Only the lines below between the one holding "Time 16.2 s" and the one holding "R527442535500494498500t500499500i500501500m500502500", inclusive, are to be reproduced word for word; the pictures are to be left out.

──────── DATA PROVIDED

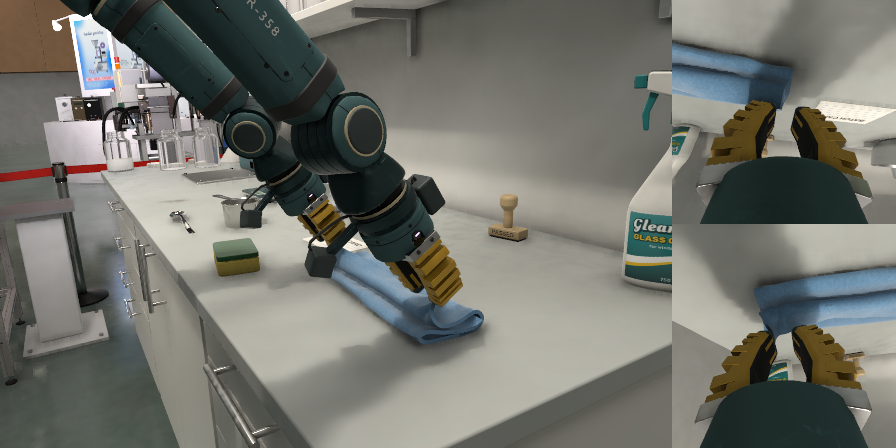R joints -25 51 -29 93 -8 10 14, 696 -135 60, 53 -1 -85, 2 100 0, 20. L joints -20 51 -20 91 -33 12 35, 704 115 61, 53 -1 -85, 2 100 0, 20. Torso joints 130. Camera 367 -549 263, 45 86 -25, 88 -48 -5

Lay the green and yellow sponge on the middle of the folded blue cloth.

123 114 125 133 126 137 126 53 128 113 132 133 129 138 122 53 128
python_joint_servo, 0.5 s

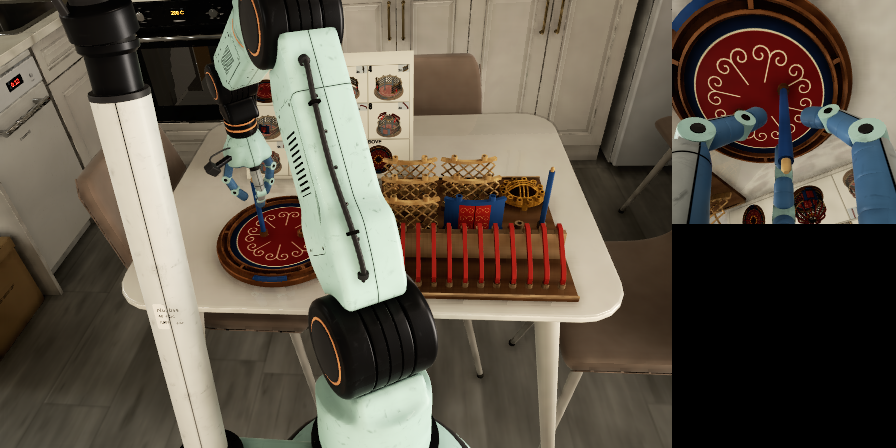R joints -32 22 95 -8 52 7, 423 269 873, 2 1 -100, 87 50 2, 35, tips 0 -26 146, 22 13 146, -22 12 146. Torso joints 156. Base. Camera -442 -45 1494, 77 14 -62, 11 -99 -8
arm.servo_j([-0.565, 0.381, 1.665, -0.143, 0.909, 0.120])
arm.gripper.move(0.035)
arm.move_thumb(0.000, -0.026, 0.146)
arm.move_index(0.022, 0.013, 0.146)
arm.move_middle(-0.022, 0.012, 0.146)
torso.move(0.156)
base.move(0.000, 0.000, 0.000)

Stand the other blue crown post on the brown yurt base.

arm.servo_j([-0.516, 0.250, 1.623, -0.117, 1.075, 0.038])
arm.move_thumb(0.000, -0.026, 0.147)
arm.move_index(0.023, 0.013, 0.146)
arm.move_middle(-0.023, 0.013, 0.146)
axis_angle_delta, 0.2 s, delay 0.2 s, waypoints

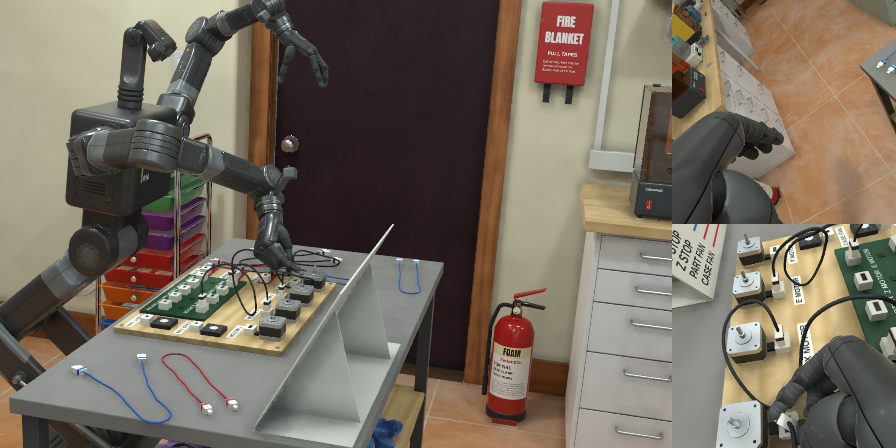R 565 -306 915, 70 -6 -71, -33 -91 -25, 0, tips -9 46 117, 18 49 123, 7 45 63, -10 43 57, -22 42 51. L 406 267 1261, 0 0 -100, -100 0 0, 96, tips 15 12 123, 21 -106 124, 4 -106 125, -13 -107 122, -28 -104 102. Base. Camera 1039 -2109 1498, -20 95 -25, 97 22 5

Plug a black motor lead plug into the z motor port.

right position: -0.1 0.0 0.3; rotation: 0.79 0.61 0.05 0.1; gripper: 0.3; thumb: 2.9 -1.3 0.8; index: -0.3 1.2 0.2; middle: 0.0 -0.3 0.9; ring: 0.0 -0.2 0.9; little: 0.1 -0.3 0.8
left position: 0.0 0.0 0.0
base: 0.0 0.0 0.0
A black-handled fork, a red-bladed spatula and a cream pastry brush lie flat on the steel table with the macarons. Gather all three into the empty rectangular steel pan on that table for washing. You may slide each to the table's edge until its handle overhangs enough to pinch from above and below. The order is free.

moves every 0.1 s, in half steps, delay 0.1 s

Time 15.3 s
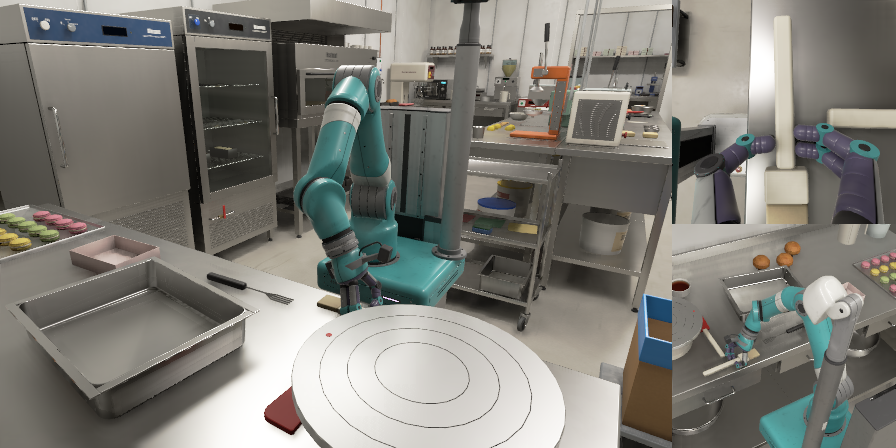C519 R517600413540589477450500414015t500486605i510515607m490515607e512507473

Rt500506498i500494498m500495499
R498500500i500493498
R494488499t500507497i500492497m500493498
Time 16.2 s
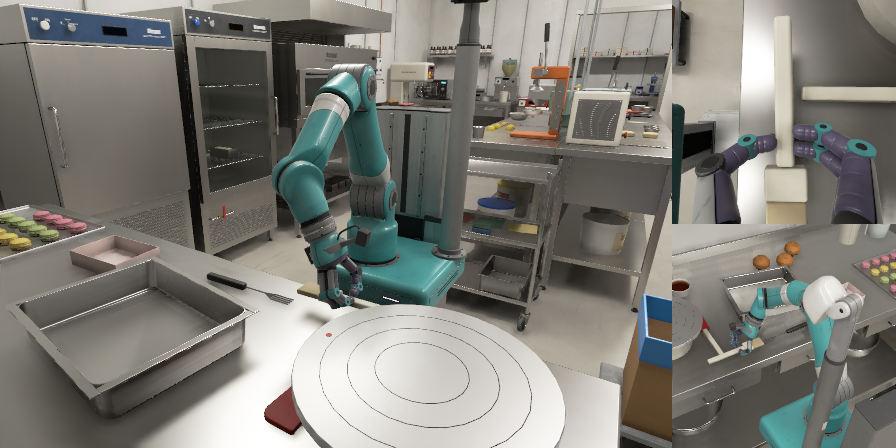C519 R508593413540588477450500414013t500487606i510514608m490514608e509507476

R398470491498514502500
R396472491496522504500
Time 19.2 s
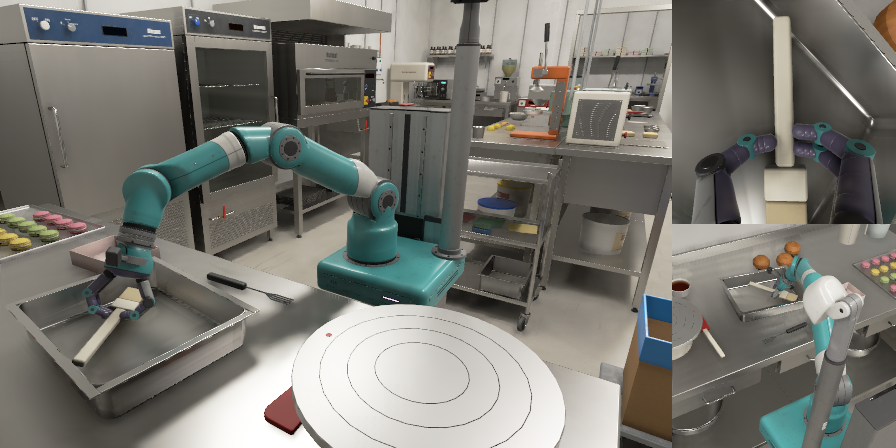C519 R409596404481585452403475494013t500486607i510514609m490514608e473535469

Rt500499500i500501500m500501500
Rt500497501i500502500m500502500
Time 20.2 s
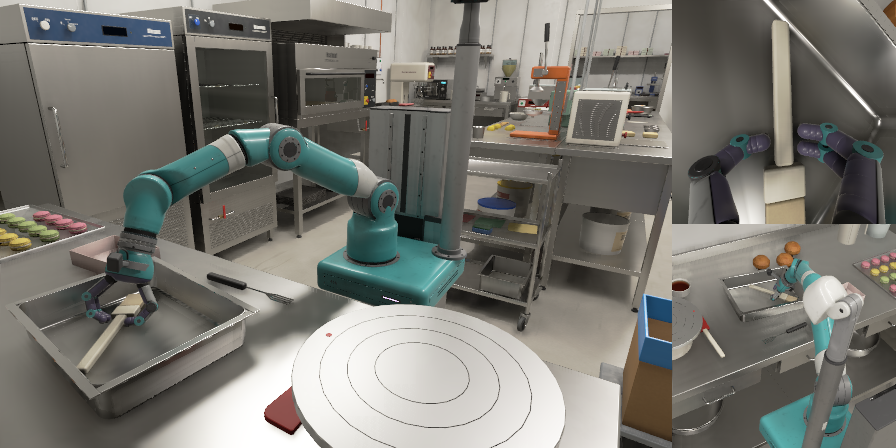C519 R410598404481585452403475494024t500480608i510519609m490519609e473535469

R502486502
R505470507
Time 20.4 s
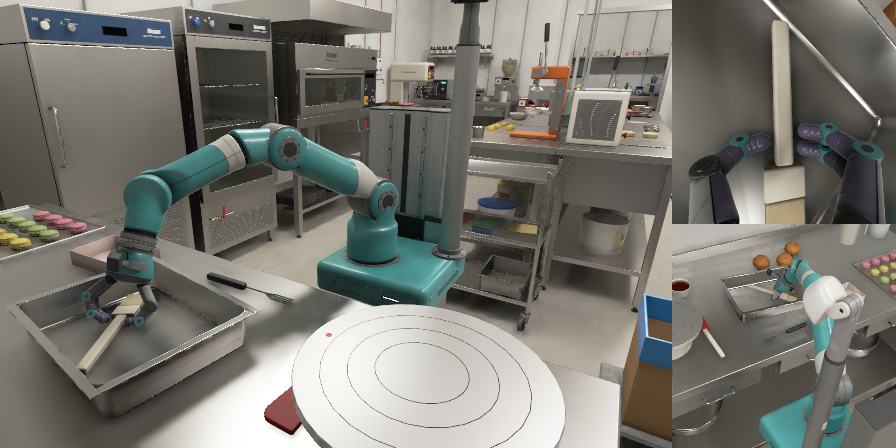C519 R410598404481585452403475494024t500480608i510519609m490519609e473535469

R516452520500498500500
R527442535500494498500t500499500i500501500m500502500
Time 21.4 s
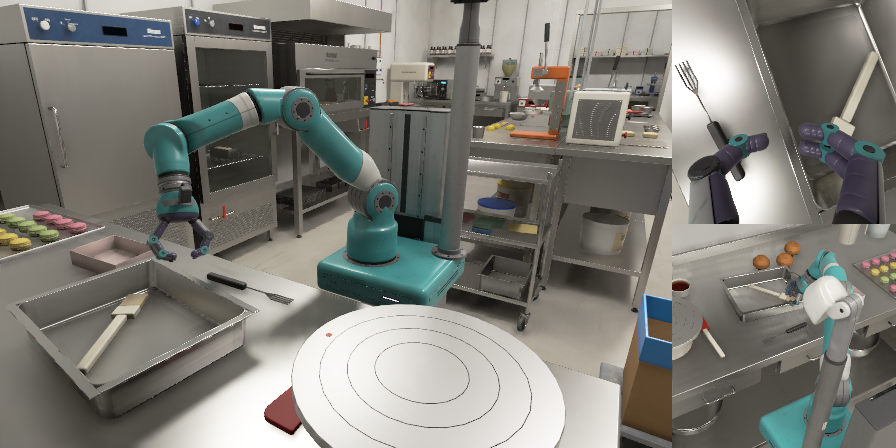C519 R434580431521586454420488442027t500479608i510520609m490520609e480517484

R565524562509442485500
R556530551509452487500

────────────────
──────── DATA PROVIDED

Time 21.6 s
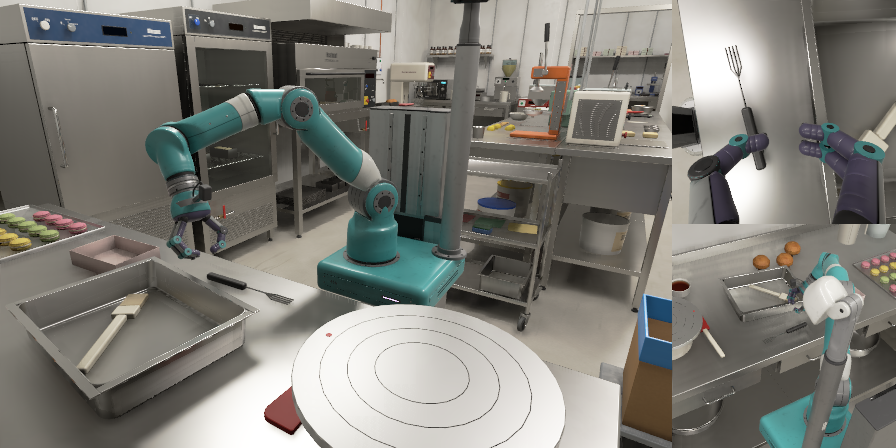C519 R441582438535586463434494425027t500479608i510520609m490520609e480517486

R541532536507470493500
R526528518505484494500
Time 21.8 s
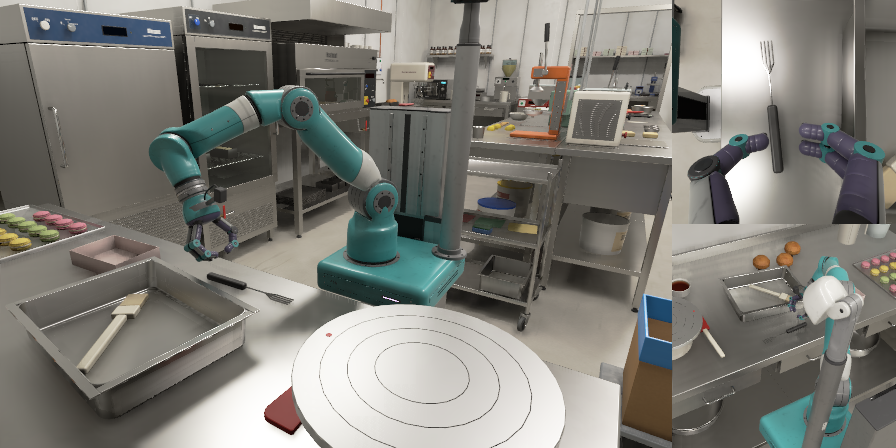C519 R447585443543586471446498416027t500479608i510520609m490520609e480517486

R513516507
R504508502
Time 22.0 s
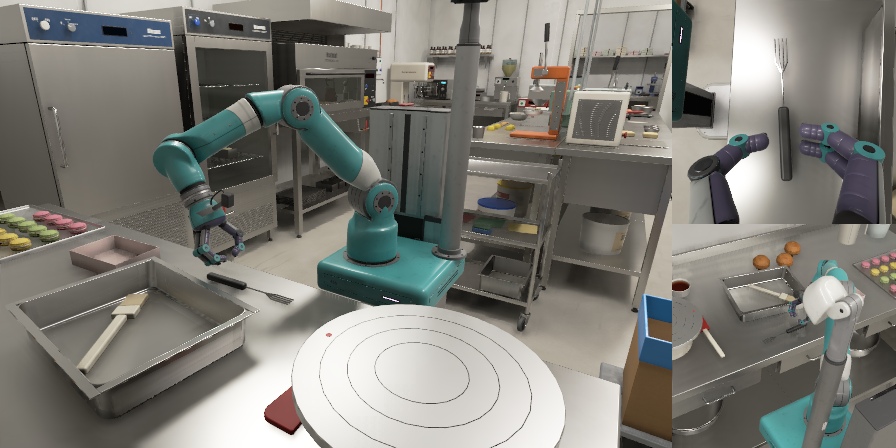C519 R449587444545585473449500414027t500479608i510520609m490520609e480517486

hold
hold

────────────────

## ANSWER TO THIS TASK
Time 16.2 s
C519 R508593413540588477450500414013t500487606i510514608m490514608e509507476

R398470491498514502500
R396472491496522504500
Time 19.2 s
C519 R409596404481585452403475494013t500486607i510514609m490514608e473535469

Rt500499500i500501500m500501500
Rt500497501i500502500m500502500
Time 20.2 s
C519 R410598404481585452403475494024t500480608i510519609m490519609e473535469

R502486502
R505470507
Time 20.4 s
C519 R410598404481585452403475494024t500480608i510519609m490519609e473535469

R516452520500498500500
R527442535500494498500t500499500i500501500m500502500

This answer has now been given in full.